[PATCH] D113107: Support of expression granularity for _Float16.

Phoebe Wang via Phabricator via cfe-commits Wed, 22 Jun 2022 06:29:50 -0700

pengfei added inline comments.


================
Comment at: clang/lib/CodeGen/CGExprComplex.cpp:896
+
+ComplexPairTy ComplexExprEmitter::EmitPromoted(const Expr *E) {
+  if (auto *BinOp = dyn_cast<BinaryOperator>(E->IgnoreParens())) {
----------------
zahiraam wrote:
> pengfei wrote:
> > rjmccall wrote:
> > > pengfei wrote:
> > > > rjmccall wrote:
> > > > > zahiraam wrote:
> > > > > > rjmccall wrote:
> > > > > > > `EmitPromoted` should take the promotion type.
> > > > > > > 
> > > > > > > You are missing the logic in this file which handles *unpromoted* 
> > > > > > > emission (where you have a binary operator but the context wants 
> > > > > > > an unpromoted value) by recognizing that you need to do a 
> > > > > > > promoted operation and then truncate.
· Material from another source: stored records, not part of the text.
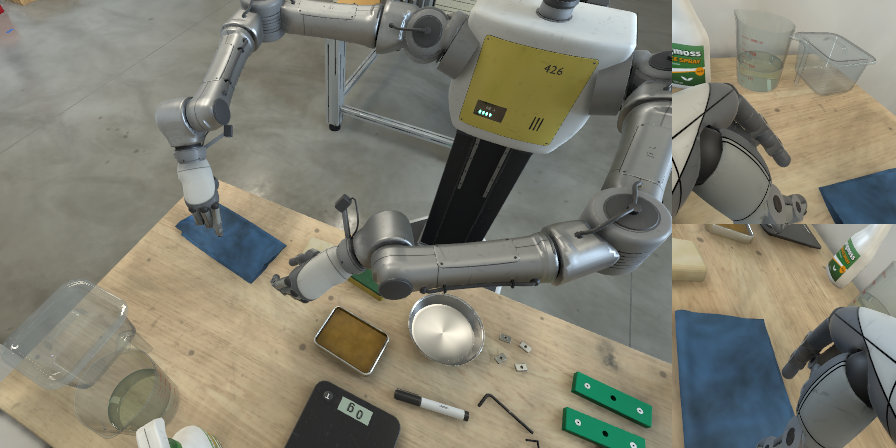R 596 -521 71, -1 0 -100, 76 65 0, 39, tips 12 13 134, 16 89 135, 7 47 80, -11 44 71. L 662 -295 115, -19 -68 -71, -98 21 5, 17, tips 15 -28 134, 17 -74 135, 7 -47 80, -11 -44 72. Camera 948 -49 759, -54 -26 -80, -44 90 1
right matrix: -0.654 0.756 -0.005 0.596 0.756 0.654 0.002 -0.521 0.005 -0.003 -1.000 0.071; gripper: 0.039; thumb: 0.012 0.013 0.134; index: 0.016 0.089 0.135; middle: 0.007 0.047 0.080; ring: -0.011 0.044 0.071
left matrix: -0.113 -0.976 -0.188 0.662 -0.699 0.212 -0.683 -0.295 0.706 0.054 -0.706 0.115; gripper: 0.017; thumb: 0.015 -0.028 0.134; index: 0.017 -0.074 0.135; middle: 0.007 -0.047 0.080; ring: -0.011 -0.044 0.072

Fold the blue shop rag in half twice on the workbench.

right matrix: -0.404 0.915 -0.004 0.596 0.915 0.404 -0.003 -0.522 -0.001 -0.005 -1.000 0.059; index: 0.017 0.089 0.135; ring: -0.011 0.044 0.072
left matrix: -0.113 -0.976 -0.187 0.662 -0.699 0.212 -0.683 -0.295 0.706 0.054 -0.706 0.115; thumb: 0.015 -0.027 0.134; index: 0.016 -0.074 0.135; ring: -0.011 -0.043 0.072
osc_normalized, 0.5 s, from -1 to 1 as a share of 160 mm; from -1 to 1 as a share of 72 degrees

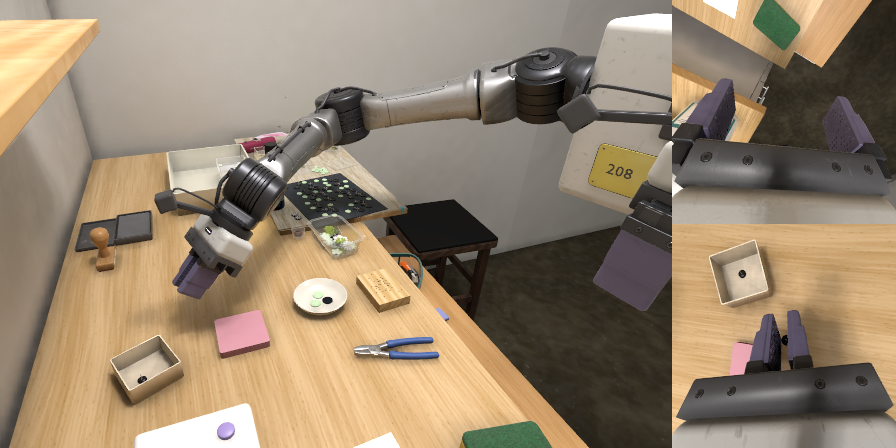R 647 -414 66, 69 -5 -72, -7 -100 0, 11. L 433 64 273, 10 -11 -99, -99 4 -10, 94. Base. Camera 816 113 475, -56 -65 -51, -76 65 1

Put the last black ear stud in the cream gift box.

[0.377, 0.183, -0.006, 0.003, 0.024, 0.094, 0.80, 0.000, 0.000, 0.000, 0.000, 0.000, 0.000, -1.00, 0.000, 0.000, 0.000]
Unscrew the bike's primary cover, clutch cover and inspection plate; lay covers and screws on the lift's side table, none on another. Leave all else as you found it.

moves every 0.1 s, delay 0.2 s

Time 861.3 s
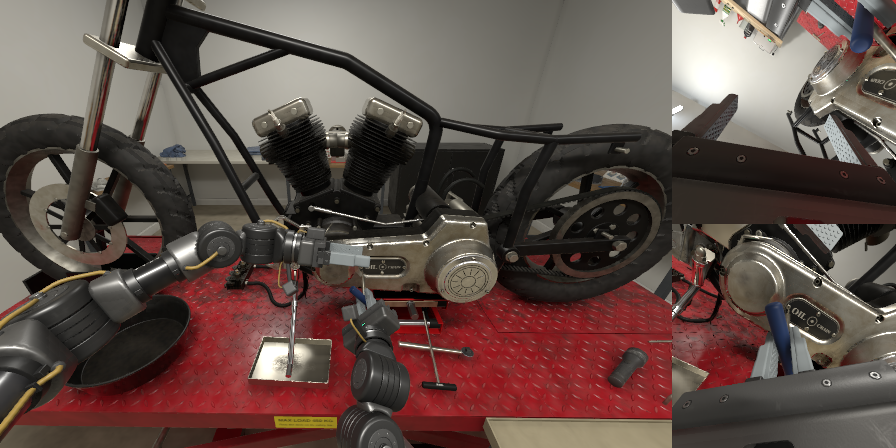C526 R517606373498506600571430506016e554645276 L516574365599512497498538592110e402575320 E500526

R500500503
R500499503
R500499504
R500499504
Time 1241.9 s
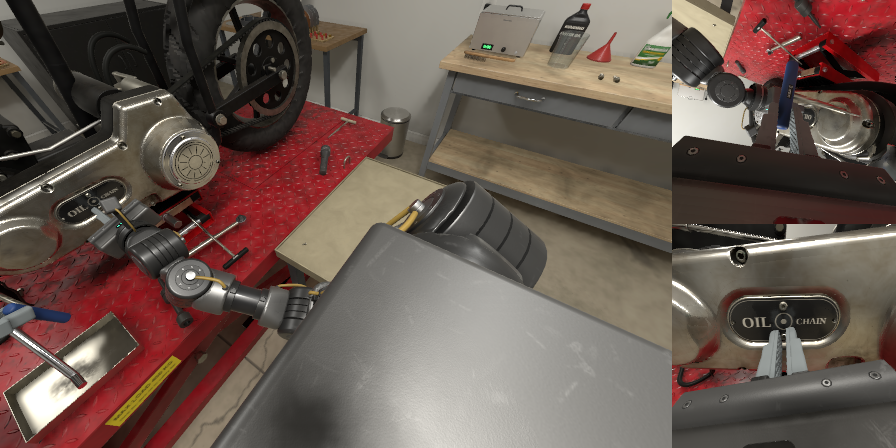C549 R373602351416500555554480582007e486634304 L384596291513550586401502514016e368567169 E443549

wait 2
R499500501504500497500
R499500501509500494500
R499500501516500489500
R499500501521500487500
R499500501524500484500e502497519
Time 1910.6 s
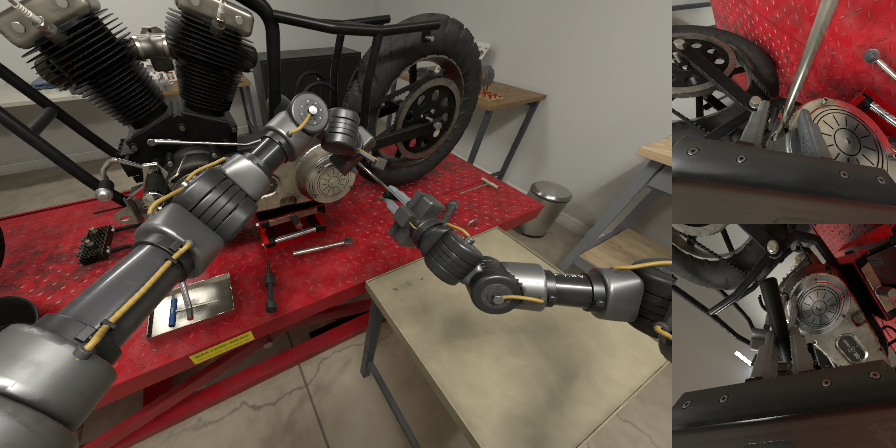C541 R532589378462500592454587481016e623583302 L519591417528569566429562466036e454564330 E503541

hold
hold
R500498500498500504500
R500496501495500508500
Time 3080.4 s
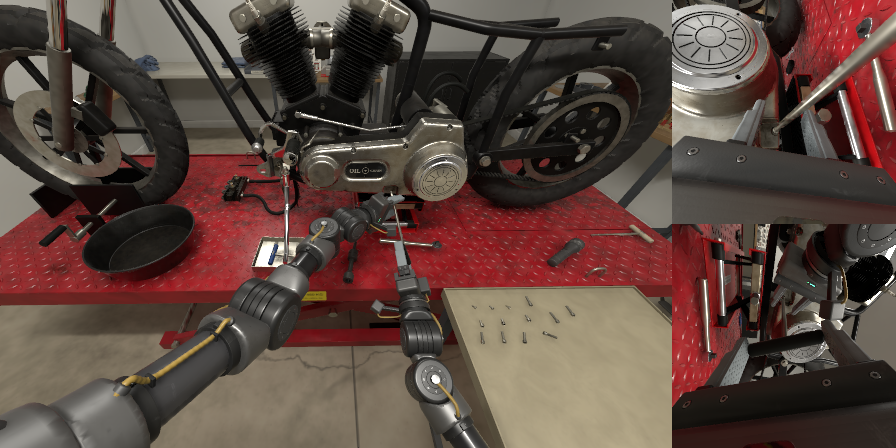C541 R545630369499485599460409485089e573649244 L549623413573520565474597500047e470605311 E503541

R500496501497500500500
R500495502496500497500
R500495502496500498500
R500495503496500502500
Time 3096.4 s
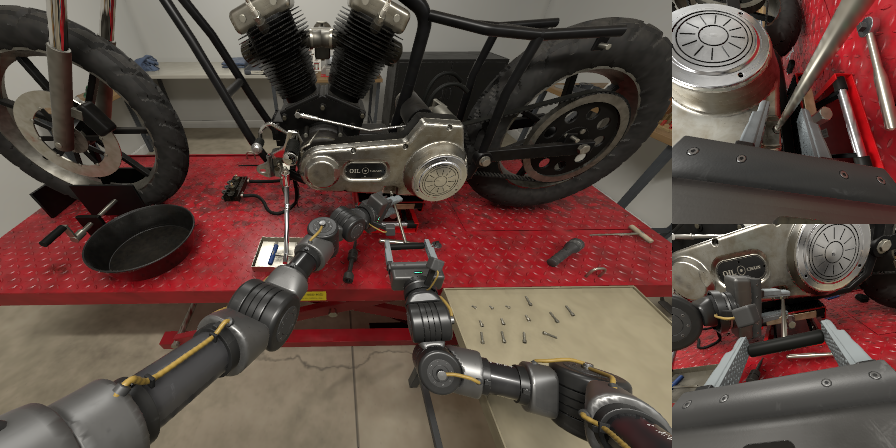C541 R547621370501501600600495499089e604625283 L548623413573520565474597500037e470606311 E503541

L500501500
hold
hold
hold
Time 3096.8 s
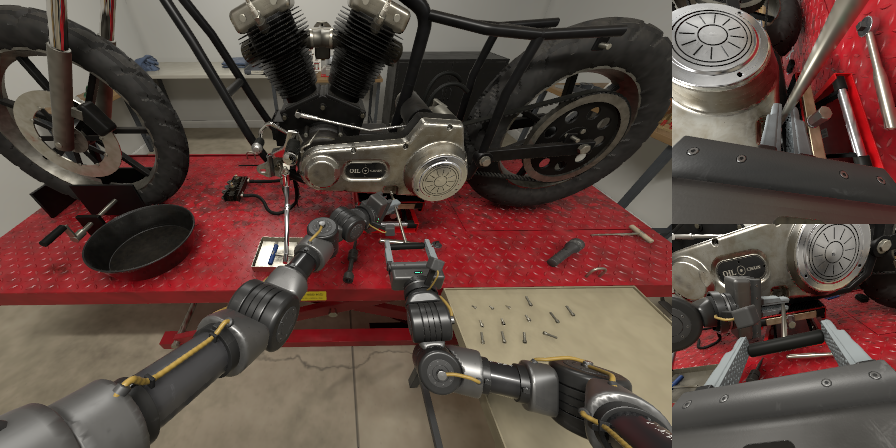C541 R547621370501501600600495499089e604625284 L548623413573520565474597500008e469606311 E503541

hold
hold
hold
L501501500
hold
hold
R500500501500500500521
> > > > > > Sorry but not sure what you mean here. A case where we don't want 
> > > > > > any promotion would be:
> > > > > > 
> > > > > > float _Complex add(float _Complex a, float _Complex b) {
> > > > > >   return a + b;
> > > > > > }
> > > > > > 
> > > > > > In this case, getPromotionType would return the null type and 
> > > > > > EmitBinOps would just go through the  "older" control path where 
> > > > > > there is no promotion.
> > > > > > Unless I misunderstood your comment?
> > > > > > 
> > > > > > 
> > > > > I'm talking about the unpromoted emission path for an operation that 
> > > > > we want to *internally* promote.  So like your example but using 
> > > > > `_Float16` — we want to emit the binary `+` as a `float` operation, 
> > > > > but the context needs an unpromoted value because it's going to be 
> > > > > returned.
> > > > > 
> > > > > The promoted emission path (the various `EmitPromoted` methods) 
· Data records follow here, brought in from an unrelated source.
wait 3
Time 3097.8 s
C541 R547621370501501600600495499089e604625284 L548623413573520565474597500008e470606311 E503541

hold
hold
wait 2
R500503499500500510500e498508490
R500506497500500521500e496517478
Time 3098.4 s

> > > > > represents a request by the caller to produce a result that doesn't 
> > > > > match the formal type of the expression.  The normal emission path 
> > > > > `Visit` etc.) represents a request by the caller to produce a result 
> > > > > normally, i.e. one that matches the formal type.  In general, we 
> > > > > always start in the latter because arbitrary contexts always expect a 
> > > > > value of the formal type; it's only these recursive calls within 
> > > > > promoted emitters that contextually want a promoted value.
> > > > > 
> > > > > In your current patch, you're entering the promoted path by 
> > > > > special-casing one context that frequently terminates promoted 
> > > > > emission: `EmitComplexExprIntoLValue`, which is used for things like 
> > > > > assignment.  That's not the right way to handle it, though.  Instead, 
> > > > > you should do like I asked you to do with the scalar emitter, which 
> > > > > is to recognize in the normal emission path for a promotable 
> > > > > operation (like binary `+`) that you need to promote the operation 
> > > > > and then unpromote the result.  Then things like 
> > > > > `EmitComplexExprIntoLValue` will continue to simply enter the normal 
> > > > > path because that's the kind of value they need, and the promotion 
> > > > > logic will do the right thing from there to ensure we don't emit a 
> > > > > `_Float16` operation in LLVM IR.
> > > > > 
> > > > > Incidentally, I thought of another context that you ought to do 
> > > > > promotion for: when we're converting a promotable value to a larger 
> > > > > floating-point type, we should presumably convert the promoted value 
> > > > > directly rather than truncating it to the unpromoted type before the 
> > > > > conversion.
> > > > I'm not familiar with the FE details, but I understand the background 
> > > > is just to promote expressions that have more than one operation. So I 
> > > > agree with @zahiraam, and
> > > > > to ensure we don't emit a _Float16 operation in LLVM IR
> > > > is not what we expected here.
> > > > 
> > > > `_Float16` is a ABI type for which a target supported has to lower any 
> > > > `_Float16` operations in LLVM IR. See what we have done on X86 backend 
> > > > by D107082.
> > > > 
> > > > That said, a single `a + b` can be and should be emitted as `%c = fadd 
> > > > half %a, %b`.
> > > Well, you can provide operation-by-operation lowering support if you want 
> > > to, but what's going to come out of Clang IRGen in this mode is not going 
> > > to rely on it.  It's far easier to just emit these operations 
> > > differently, always using `float`, than to try to recognize the special 
> > > cases where all the inputs are naturally `half` and so you might as well 
> > > emit a `half` operation.
> > > 
> > > And I think the postcondition that `half` operations don't come out of 
> > > IRGen is a generally useful property even if you've already written this 
> > > lowering code.  Among other things, it makes it easy to test that you 
> > > haven't missed a case where you should be doing promoted emission.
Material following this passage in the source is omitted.